I would love more people to be able to accept the complexity of science and the fact that "incomplete" does not mean "wrong." However, given the current political climate and state of the union, scientists telling non-scientists to "just trust us, we've been doing this for hundreds of years and know what's best," isn't going to fly. I really wish I knew of some way to make people accept science as it is and to understand that its weaknesses do not invalidate it. I just don't think asking them is going to do it. We need...collateral? a breakthrough? I don't know.
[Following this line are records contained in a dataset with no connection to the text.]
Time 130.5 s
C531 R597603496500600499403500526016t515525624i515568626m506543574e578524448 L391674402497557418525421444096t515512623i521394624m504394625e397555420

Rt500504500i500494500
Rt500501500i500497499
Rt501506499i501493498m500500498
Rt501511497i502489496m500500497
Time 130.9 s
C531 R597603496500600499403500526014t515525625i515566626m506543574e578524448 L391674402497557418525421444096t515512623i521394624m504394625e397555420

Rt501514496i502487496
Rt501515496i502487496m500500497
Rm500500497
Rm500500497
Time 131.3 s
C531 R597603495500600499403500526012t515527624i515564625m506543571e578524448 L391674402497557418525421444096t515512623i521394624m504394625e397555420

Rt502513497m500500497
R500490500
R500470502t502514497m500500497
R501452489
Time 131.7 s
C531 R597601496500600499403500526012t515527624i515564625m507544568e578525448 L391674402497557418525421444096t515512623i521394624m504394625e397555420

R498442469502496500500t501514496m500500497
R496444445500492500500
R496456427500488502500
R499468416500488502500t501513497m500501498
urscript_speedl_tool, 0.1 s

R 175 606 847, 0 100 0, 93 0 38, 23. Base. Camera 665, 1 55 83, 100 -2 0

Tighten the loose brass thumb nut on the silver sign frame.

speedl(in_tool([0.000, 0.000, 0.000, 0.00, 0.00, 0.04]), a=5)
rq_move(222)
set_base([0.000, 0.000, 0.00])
Anyway, I'm sorry for taking up your time if you've read this the whole way through. I didn't mean to sling my pessimism at you for so many paragraphs. Thank you again for bringing such important ideas to a large audience.

sincerely yours,
Maggie XXX [best not to have the last name in the blog]
(Yale '05, B.S. in Physics)

She sent me a very nice response:

Thank you for your thoughtful message. I wish I knew the answers. I personally decided to at least try to make it possible to understand more complex theories by writing a book and investigating what can be done. In any case, it's not just science these days, but everything that is overly simplified in the media. I hope it improves.

Best, Lisa Randall

Why, Professor Randall...write about science for the general public? What a splendid idea. I think I'll try it. (Come on Seed, take me on board, baby.)